The UK Ministry of Defence has bought a number of Leonardo BriteCloud active decoys for operational testing on-board the Royal Air Force’s Panavia Tornado GR4.

A £2.5 million ($3.2 million) concept-of-operations test phase follows initial evaluations of the system and its integration on to the Tornado in October 2015.

Now the RAF is assessing how the technology would be used in operational scenarios, with trials set to take place later this year at a test range in the USA.

BriteCloud is deployed from a chaff and flare dispenser, and comes in a standard 55mm (2.1in) size. It diverts radar frequency-seeking missiles by creating false signals away from the aircraft.

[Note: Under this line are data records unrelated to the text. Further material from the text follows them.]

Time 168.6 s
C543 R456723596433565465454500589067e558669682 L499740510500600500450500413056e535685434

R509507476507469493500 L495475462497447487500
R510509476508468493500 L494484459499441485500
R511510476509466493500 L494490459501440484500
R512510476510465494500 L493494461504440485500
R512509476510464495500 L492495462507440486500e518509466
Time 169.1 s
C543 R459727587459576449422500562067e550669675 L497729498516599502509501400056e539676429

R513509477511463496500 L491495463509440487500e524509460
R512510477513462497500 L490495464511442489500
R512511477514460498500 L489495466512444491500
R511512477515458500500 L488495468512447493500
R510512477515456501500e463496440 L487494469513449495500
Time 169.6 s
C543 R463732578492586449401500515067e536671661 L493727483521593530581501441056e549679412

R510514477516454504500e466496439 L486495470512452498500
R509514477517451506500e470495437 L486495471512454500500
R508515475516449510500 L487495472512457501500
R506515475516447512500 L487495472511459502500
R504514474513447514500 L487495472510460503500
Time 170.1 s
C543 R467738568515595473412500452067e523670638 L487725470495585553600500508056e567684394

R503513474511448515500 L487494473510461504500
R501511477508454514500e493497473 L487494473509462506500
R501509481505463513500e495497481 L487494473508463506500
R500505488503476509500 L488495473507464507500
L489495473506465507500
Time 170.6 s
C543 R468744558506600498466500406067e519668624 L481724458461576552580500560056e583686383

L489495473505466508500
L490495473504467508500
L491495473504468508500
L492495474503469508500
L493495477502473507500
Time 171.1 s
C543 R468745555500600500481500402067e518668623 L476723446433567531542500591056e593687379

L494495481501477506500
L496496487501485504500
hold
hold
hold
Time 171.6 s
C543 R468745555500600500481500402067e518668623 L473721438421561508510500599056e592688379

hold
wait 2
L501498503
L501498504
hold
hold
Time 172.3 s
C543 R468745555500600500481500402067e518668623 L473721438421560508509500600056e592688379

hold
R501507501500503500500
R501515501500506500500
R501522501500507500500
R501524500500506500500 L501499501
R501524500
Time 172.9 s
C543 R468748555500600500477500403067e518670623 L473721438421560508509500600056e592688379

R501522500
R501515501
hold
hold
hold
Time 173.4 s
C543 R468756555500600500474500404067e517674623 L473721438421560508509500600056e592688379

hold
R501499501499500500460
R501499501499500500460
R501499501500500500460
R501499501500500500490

Leonardo says the assessment will help create an instruction manual for crews that will deploy with BriteCloud, and is “usually seen as the last step before the new technology goes into use on real missions”.

Tornado GR4 pair - Crown Copyright

Crown Copyright

“The cutting-edge technology behind BriteCloud demonstrates the MoD’s commitment to harnessing and growing the incredible creativity in our defence supply chain,” defence secretary Michael Fallon says.

“Supported by our £178 billion investment in equipment, these new decoy systems show that we are continually pushing the boundaries of innovation, making the most of Great British skills and brains to keep our armed forces safe from our adversaries.”

BriteCloud is also an option on the Saab Gripen and has been tested on the Swedish-built jet.